SHORTAGE of water has already taken 13 lives in Pirkoh, Dera Bugti. The way things stand today, the number is clearly not high or tragic enough for those managing the affairs at provincial and federal levels as they seem to be waiting for more tragedies before they may decide to wake up and do something about the severe water shortage that has gripped the province of Balochistan in recent months.

The crisis is so severe that people are forced to consume contaminated water.
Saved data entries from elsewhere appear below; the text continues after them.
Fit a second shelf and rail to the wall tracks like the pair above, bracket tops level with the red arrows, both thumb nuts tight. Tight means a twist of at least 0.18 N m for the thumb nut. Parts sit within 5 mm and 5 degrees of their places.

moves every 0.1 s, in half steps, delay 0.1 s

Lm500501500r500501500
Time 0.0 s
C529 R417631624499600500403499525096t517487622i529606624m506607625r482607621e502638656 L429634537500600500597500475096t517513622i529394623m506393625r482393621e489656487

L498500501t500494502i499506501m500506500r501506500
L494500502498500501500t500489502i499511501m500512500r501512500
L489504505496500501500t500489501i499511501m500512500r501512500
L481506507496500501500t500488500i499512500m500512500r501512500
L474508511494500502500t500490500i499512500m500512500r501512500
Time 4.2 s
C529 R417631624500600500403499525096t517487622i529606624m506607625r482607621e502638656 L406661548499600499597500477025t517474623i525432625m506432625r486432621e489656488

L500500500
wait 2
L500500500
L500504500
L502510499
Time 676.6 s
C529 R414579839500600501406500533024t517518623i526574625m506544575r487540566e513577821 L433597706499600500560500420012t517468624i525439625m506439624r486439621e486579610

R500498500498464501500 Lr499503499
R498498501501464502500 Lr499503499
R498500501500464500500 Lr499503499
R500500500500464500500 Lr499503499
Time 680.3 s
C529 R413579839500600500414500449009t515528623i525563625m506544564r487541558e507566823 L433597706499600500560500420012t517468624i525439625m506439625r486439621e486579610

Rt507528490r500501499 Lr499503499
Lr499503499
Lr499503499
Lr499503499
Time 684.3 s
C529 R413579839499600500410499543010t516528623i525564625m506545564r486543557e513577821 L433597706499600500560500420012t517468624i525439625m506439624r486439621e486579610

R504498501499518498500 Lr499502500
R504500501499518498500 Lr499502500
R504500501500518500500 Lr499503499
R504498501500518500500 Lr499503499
Officially, their deaths get counted against this disease or that, but, make no mistake, all deaths resulting as a consequence of waterborne diseases are actually deaths caused by the serious and severe water shortage that forces people to drink water that is not fit for human consumption. The choice given to the people seems to be unambiguous; die of thirst or die consuming contaminated water. Is it fair?

It is said that the state is like one’s mother. Can a mother silently watch her children die of thirst? If so, what kind of a mother that would be?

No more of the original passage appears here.